LRP/ASNCファミリーレギュレーターALDRによるMycobacterium smegmatisおよびMycobacterium結核のアラニンデヒドロゲナーゼをコードするALD遺伝子の調節メカニズム

非標識：アラニンの存在下では、転写調節因子のLRP/ASNCファミリーに属し、マイコバクテリウムsmegmatisのアラニンデヒドロゲナーゼをコードするALDを調節し、ホモダイマーからオープンリングの成分を伴うオクターマーにその第四紀構造を変化させます。GA/T-N2-NWW/WWN-N2-A/TCのコンセンサスシーケンスを持つ4つのALDR結合部位（O2、O1、O4、およびO3）は、DNase IのM. smegmatis ALD遺伝子の上流に同定されました。フットプリント分析。O2、O1、およびO4は、アラニンによるALD発現の誘導に必要ですが、O3はALD発現の抑制に直接関与しています。O3に加えて、ALDRダイマーのO1、O4、およびO3への協調的結合により、ALD発現の完全な抑制には、O1とO4の両方が必要です。ALDRオクタマーの分子のALDコントロール領域への結合は、2つのヘリカルターンによって分離された2つのALDR結合部位と、2つのALDR結合部位と位相内にある1つの追加の結合部位で分離された2つのALDR結合部位を必要とすることが実証されました。ALDRダイマーのDNAへの協調結合には、3つのらせんターンの周期性と整列する3つのALDR結合部位が必要です。ALDR遺伝子は、アラニンとは無関係に負に自己調節されています。M. smegmatisおよびMycobacterium tuberculosisのALD発現の比較分析と、両方のALDコントロール領域の配列分析とともに、両方のマイコバクテリア種のALD遺伝子の発現が同じメカニズムによって調節されていることを示唆しました。 重要：マイコバクテリアでは、アラニンデヒドロゲナーゼ（ALD）は、窒素源としてアラニンを利用するために必要な酵素であり、NADH/NAD（+）プールのレドックス状態を維持することにより低酸素条件下で成長するために必要です。ALD遺伝子の発現は、LRP/ASNC（Feast/飢amine）ファミリーに属するALDRレギュレーターによって調節されることが報告されていますが、根本的なメカニズムは不明でした。この研究により、Mycobacterium smegmatisおよびMycobacterium tuberculosisにおけるALDの調節メカニズムが明らかになりました。さらに、この研究では、LRP/ASNC（FEAST/FAMINE）ファミリー規制当局のCIS作用規制サイトの一般化された配置パターンが提案されています。

UNLABELLED: In the presence of alanine, AldR, which belongs to the Lrp/AsnC family of transcriptional regulators and regulates ald encoding alanine dehydrogenase in Mycobacterium smegmatis, changes its quaternary structure from a homodimer to an octamer with an open-ring conformation. Four AldR-binding sites (O2, O1, O4, and O3) with a consensus sequence of GA/T-N2-NWW/WWN-N2-A/TC were identified upstream of the M. smegmatis ald gene by means of DNase I footprinting analysis. O2, O1, and O4 are required for the induction of ald expression by alanine, while O3 is directly involved in the repression of ald expression.
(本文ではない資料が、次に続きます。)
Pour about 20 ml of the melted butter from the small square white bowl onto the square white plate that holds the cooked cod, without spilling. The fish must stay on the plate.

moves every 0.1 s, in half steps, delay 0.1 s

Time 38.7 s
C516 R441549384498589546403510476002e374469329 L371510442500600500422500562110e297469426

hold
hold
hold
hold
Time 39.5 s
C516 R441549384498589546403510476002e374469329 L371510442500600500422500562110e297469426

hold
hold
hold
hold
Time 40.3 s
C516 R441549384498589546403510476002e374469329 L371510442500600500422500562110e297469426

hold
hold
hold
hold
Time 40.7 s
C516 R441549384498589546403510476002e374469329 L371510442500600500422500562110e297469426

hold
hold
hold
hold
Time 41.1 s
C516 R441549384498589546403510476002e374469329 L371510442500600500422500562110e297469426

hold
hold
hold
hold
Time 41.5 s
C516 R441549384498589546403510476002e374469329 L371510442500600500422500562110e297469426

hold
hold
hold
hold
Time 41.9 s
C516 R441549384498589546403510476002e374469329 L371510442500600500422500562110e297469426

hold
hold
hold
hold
In addition to O3, both O1 and O4 are also necessary for full repression of ald expression in the absence of alanine, due to cooperative binding of AldR dimers to O1, O4, and O3. Binding of a molecule of the AldR octamer to the ald control region was demonstrated to require two AldR-binding sites separated by three helical turns between their centers and one additional binding site that is in phase with the two AldR-binding sites. The cooperative binding of AldR dimers to DNA requires three AldR-binding sites that are aligned with a periodicity of three helical turns. The aldR gene is negatively autoregulated independently of alanine. Comparative analysis of ald expression of M. smegmatis and Mycobacterium tuberculosis in conjunction with sequence analysis of both ald control regions led us to suggest that the expression of the ald genes in both mycobacterial species is regulated by the same mechanism. IMPORTANCE: In mycobacteria, alanine dehydrogenase (Ald) is the enzyme required both to utilize alanine as a nitrogen source and to grow under hypoxic conditions by maintaining the redox state of the NADH/NAD(+) pool. Expression of the ald gene was reported to be regulated by the AldR regulator that belongs to the Lrp/AsnC (feast/famine) family, but the underlying mechanism was unknown. This study revealed the regulation mechanism of ald in Mycobacterium smegmatis and Mycobacterium tuberculosis. Furthermore, a generalized arrangement pattern of cis-acting regulatory sites for Lrp/AsnC (feast/famine) family regulators is suggested in this study.